The Software Engineering Stackexchange has a broader remit than Stackovrrflow, but still has the requirement that questions are not purely opinion based

[–] GammaGames@beehaw.org 4 points 18 hours ago* (last edited 18 hours ago) (1 children)

Though regular StackOverflow has started to allow opinion based questions via a poorly labeled type dropdown on the question form. The active community hates it, but the company is going forward with it anyway because they want to be more like reddit without the slop problems

[–] FizzyOrange@programming.dev 2 points 10 hours ago (1 children)

The company is going forward with it because the "active community" killed their site and now they have no choice.

If they had done it before AI became a viable alternative they might still have some users.

[–] GammaGames@beehaw.org 2 points 16 minutes ago (1 children)

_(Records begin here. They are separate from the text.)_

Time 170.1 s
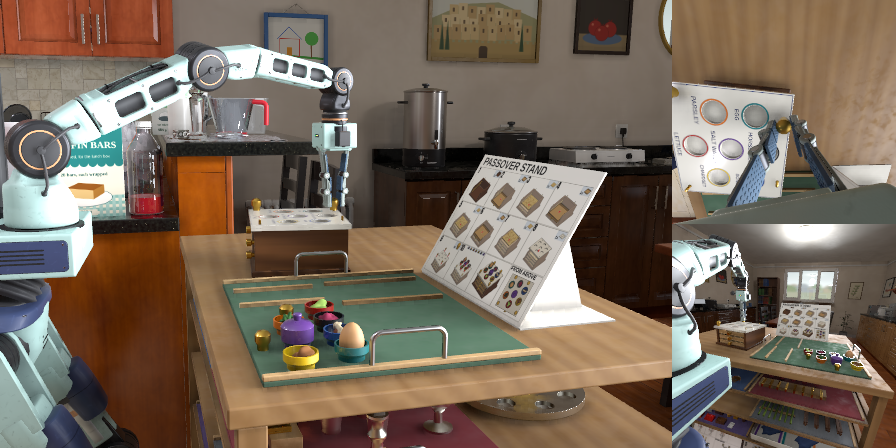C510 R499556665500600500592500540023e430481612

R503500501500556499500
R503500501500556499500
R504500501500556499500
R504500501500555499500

I agree, I think it’s a big shift that’s coming too late. One of the staff members posted a long explanation about it that I thought sounded reasonable though, so we’ll see

[–] FizzyOrange@programming.dev 1 points 3 minutes ago

To be honest I suspect they wanted to do this before, but the power mods wouldn't allow it. I definitely remember the staff posting a proposal to allow second chances for closed questions, and it was downvoted to hell by the mods. They presumably got scared because they were getting a lot of free labour from the mods (even if it probably wasn't exactly the kind they wanted).

Now StackOverflow is dead the mods have no power, so they are free to make changes.